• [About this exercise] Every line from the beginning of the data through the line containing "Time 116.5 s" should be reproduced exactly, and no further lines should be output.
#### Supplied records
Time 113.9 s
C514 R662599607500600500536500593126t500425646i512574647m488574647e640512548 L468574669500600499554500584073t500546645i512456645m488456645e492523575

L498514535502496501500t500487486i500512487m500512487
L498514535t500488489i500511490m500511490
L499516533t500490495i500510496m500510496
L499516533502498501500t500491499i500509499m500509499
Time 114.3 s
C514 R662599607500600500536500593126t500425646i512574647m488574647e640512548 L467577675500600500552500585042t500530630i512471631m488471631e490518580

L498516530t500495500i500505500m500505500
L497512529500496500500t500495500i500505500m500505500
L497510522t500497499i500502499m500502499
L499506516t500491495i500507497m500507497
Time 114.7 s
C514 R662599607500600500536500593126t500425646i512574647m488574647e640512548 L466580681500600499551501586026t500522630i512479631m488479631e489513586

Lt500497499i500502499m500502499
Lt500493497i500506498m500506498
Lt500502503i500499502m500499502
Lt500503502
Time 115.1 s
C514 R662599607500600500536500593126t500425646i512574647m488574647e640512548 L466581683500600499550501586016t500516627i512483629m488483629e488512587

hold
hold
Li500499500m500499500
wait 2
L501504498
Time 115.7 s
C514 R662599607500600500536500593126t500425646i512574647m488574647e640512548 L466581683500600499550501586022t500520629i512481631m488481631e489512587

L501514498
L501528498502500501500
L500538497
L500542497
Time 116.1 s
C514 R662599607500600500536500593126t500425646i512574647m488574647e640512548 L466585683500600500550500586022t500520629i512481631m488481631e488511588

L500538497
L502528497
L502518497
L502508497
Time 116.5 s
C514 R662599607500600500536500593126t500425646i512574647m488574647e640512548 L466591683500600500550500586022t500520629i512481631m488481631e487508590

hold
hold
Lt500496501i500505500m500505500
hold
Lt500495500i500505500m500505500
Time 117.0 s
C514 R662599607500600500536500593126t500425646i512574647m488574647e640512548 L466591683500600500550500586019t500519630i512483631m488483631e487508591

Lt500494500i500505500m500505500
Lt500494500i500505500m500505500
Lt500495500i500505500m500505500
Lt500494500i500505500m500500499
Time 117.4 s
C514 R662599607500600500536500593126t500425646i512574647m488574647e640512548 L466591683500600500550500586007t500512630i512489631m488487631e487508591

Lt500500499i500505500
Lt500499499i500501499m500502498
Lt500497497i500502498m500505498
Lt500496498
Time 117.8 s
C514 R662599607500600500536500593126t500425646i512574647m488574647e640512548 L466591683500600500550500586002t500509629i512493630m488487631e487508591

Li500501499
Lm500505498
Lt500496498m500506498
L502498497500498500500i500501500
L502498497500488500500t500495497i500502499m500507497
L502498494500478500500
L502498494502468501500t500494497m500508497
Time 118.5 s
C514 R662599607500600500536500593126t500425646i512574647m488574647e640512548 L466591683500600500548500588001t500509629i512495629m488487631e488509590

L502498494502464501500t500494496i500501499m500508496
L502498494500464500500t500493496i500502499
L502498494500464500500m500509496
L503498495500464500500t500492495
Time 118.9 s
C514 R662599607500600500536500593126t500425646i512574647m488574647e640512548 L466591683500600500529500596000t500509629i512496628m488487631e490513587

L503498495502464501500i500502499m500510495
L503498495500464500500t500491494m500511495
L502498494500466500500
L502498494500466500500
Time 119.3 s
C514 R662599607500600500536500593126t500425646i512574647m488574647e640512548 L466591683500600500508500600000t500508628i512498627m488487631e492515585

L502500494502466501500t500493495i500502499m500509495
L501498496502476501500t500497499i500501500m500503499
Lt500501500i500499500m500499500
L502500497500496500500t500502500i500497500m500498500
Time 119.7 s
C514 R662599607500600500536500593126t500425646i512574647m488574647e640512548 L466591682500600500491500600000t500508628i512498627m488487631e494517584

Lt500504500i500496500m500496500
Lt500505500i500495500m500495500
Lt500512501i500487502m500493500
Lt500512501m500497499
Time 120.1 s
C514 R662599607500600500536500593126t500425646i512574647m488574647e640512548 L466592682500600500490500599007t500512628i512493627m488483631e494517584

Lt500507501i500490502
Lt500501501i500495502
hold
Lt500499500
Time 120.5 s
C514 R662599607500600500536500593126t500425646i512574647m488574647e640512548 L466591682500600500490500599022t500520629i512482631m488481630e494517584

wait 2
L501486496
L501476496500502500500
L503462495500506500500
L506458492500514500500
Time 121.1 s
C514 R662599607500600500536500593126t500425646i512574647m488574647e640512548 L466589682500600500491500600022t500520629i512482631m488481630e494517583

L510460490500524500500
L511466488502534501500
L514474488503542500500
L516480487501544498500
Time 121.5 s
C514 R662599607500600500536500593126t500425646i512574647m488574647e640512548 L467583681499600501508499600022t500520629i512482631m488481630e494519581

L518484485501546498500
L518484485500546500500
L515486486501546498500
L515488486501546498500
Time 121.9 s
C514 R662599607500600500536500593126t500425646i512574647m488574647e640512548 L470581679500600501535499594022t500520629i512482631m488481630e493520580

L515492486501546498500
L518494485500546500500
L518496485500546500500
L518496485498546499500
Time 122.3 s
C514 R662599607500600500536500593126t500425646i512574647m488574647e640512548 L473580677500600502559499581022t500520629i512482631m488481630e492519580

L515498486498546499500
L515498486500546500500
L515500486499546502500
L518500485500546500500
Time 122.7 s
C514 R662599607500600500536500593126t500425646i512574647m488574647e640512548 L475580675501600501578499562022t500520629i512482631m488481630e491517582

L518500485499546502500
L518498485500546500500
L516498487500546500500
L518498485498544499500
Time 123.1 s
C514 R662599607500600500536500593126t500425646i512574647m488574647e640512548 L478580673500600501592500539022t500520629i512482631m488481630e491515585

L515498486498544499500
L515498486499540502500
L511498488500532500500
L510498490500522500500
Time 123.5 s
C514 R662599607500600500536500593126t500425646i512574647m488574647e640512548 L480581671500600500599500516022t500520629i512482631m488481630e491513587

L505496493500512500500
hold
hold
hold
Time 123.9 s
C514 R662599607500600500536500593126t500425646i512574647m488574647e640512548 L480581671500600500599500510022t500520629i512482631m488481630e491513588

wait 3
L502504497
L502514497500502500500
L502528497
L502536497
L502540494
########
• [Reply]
Time 113.9 s
C514 R662599607500600500536500593126t500425646i512574647m488574647e640512548 L468574669500600499554500584073t500546645i512456645m488456645e492523575

L498514535502496501500t500487486i500512487m500512487
L498514535t500488489i500511490m500511490
L499516533t500490495i500510496m500510496
L499516533502498501500t500491499i500509499m500509499
Time 114.3 s
C514 R662599607500600500536500593126t500425646i512574647m488574647e640512548 L467577675500600500552500585042t500530630i512471631m488471631e490518580

L498516530t500495500i500505500m500505500
L497512529500496500500t500495500i500505500m500505500
L497510522t500497499i500502499m500502499
L499506516t500491495i500507497m500507497
Time 114.7 s
C514 R662599607500600500536500593126t500425646i512574647m488574647e640512548 L466580681500600499551501586026t500522630i512479631m488479631e489513586

Lt500497499i500502499m500502499
Lt500493497i500506498m500506498
Lt500502503i500499502m500499502
Lt500503502
Time 115.1 s
C514 R662599607500600500536500593126t500425646i512574647m488574647e640512548 L466581683500600499550501586016t500516627i512483629m488483629e488512587

hold
hold
Li500499500m500499500
wait 2
L501504498
Time 115.7 s
C514 R662599607500600500536500593126t500425646i512574647m488574647e640512548 L466581683500600499550501586022t500520629i512481631m488481631e489512587

L501514498
L501528498502500501500
L500538497
L500542497
Time 116.1 s
C514 R662599607500600500536500593126t500425646i512574647m488574647e640512548 L466585683500600500550500586022t500520629i512481631m488481631e488511588

L500538497
L502528497
L502518497
L502508497
Time 116.5 s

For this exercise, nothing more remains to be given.